One of the problems I had is the diverse literature around
regularized logistic regression and the sheer volume of terms used to
refer to it and its properties. Ditto for the stochastic gradient and
other optimization literature. Here’s the “also known as” section from
the forthcoming LingPipe 3.5 Javadoc (we’re our own search engine optimization providers):








Multinomial logistic regression is also known as polytomous,
polychotomous, or multi-class logistic regression, or just multilogit
regression.


Binary logistic regression is an instance of a generalized linear model (GLM) with the logit link function.


The logit function is the inverse of the logistic function, and the
logistic function is sometimes called the sigmoid function or the
s-curve.


Logistic regression estimation obeys the maximum entropy principle,
and thus logistic regression is sometimes called “maximum entropy
modeling”, and the resulting classifier the “maximum entropy
classifier”.


The generalization of binomial logistic regression to multinomial
logistic regression is sometimes called a softmax or exponential model.

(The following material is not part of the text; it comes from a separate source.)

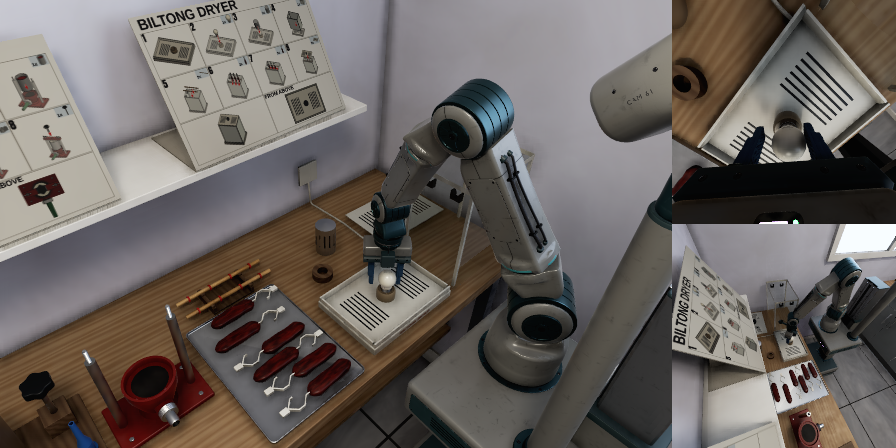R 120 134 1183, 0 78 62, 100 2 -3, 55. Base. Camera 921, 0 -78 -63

Maximum a priori (MAP) estimation with Gaussian priors is often
referred to as “ridge regression”; with Laplace priors MAP estimation
is known as the “lasso”. MAP estimation with Gaussian, Laplace or
Cauchy priors is known as parameter shrinkage. Gaussian and Laplace are
forms of regularized regression, with the Gaussian version being
regularized with the L2 norm (Euclidean distance, called the
Frobenius norm for matrices of parameters) and the Laplace version
being regularized with the L1 norm (taxicab distance or Manhattan metric); other Minkowski metrics may be used for shrinkage.


Binary logistic regression is equivalent to a one-layer,
single-output neural network with a logistic (sigmoid) activation
function trained under log loss. This is sometimes called
classification with a single neuron.